EU countries must implement the Decision into national law within 12 months. Although the Recommendation is not binding EU Member States would have to give reasons if they departed from its provisions. Both instruments were adopted with the unanimous support of all Member States in the Radio Spectrum Committee and the Communications Committee.

Texts of the Decision and the Recommendation

What are the technical requirements for the provision of MCV services?

The technical requirements set out in the Commission Decision include technical and operational conditions for the provision of MCV services, such as power limits, a minimum distance of two nautical miles (3.7 km) from the coastline and limiting use to inside the vessel (i.e. not on deck) between two and twelve nautical miles (22.2 km) from the coastline. These requirements have been developed to avoid interference between existing land-based mobile networks and MCV systems.

Can a person make a phone call using a land-based mobile network if close to the coast?

In most cases, phone calls can be made by connecting to a land-based mobile network if a vessel is within two nautical miles (3.7 km) of the coast. Depending on the location of the nearest mobile base station on the coast, the passenger may still be able to continue using land-based mobile services even as the ship goes further away from the coast, especially on the deck of the ship.

What happens once the ship enters the high seas?

People wishing to use mobile phones on vessels on EU countries' internal waters (lakes, rivers and canals) are usually well-served by land-based mobile operators. On the high seas, MCV services are currently regulated by the country of the flag of the ship under international law and are already widely available. The new Commission Decision and Recommendation concern MCV services in European territorial waters, where technical and legal obstacles to the provision of MCV services have until now resulted in significant gaps in mobile connections.
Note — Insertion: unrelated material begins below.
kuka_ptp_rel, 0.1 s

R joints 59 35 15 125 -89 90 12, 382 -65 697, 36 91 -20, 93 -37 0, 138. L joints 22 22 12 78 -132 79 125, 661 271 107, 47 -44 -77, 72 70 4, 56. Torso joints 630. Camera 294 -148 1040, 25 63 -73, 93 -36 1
Who provides MCV services?

Several pan-European MCV operators are currently active on the market. Information about them and their prices are usually displayed inside passengers' cabins. In the Recommendation just adopted, the Commission also calls on EU Member States to make sure that consumers are adequately informed about the terms and conditions for the use of MCV services, including applicable prices.

Does the EU Roaming Regulation apply to calls using MCV?

No. The EU Roaming Regulation was adopted by the European Parliament and the Council to deal with the excessive prices consumers pay when they use their mobile phones while travelling abroad. But its scope is restricted to terrestrial networks and therefore it does not apply to MCV services.

It is important that operators of MCV services pursue a transparent pricing policy in accordance with the requirements of the EU telecoms rules and. the European Commission will monitor developments in MCV services.

Do all mobile phones function on-board?

MCV operators currently provide services for mobile phones that can be operated in the 900 MHz and 1800 MHz radio frequency bands, which are used by the majority of people's phones. The Decision and Recommendation just adopted by the Commission address the use of mobile phones in these frequencies. They could be extended to other technologies (such as Universal Mobile Telecommunications System - UMTS) and frequency ranges, which would require a further Commission Decision.